Yes. I'm happy to respond to that.
To start, off the bat, as you had mentioned, WonderFi Technologies is a public company, so we are subject to the same laws, rules and requirements of any other traditional publicly traded TSX-listed company, including displaying audited financial statements quarterly and annually, etc. We have continuous disclosure obligations as a company.
More specifically, with respect to the crypto and digital assets base, as I was saying in my opening remarks, WonderFi owns and operates two crypto asset trading platforms.
That is a term of art at this point. What that effectively means is that our company owns and operates two restricted dealers as defined under traditional securities laws set out by the securities administrators across the country. Those entities need to be registered across the country in every jurisdiction in which we choose to operate. We're primarily governed by legislation set out in securities laws, including National Instrument 31-103.
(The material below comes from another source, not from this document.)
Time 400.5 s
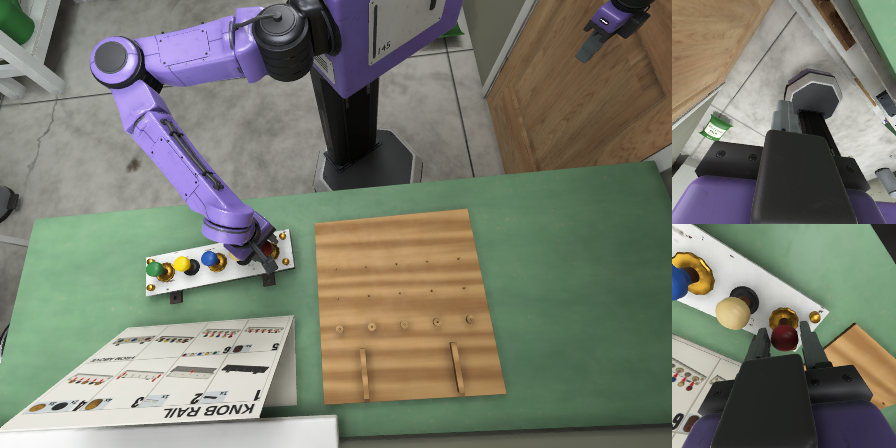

What does that really mean? It means we need to be registered with FINTRAC as a money services business. We need to maintain bonding insurance requirements that are set out by statute. We need to maintain working capital requirements. We need to have a chief compliance officer and an ultimate designate person who are registered with the securities commission as well. We are not allowed to act on a discretionary basis on behalf of clients. We are not allowed to have margin or loans or leverage in our system. We have to set out a number of different policies and procedures with respect to our operating companies, including as it relates to conflict of interest. We have to do KYC and AML for our users. We have to establish that opening an account for our users to trade is appropriate for them. Again, appropriateness is a term of art. We also have to do trade-by-trade suitability.
Essentially, we have thresholds determining which clients can trade, based on their level of vulnerability. We have to know our client. We have to know our product. Those standards have to be applied across our companies at various levels by persons who are individually registered with the securities administrators.
To wrap that all up, when you think of the traditional categories of traditional securities players, a restricted dealer is one of those categories, and we need to fit into that traditional box with some modifications for crypto assets specifically.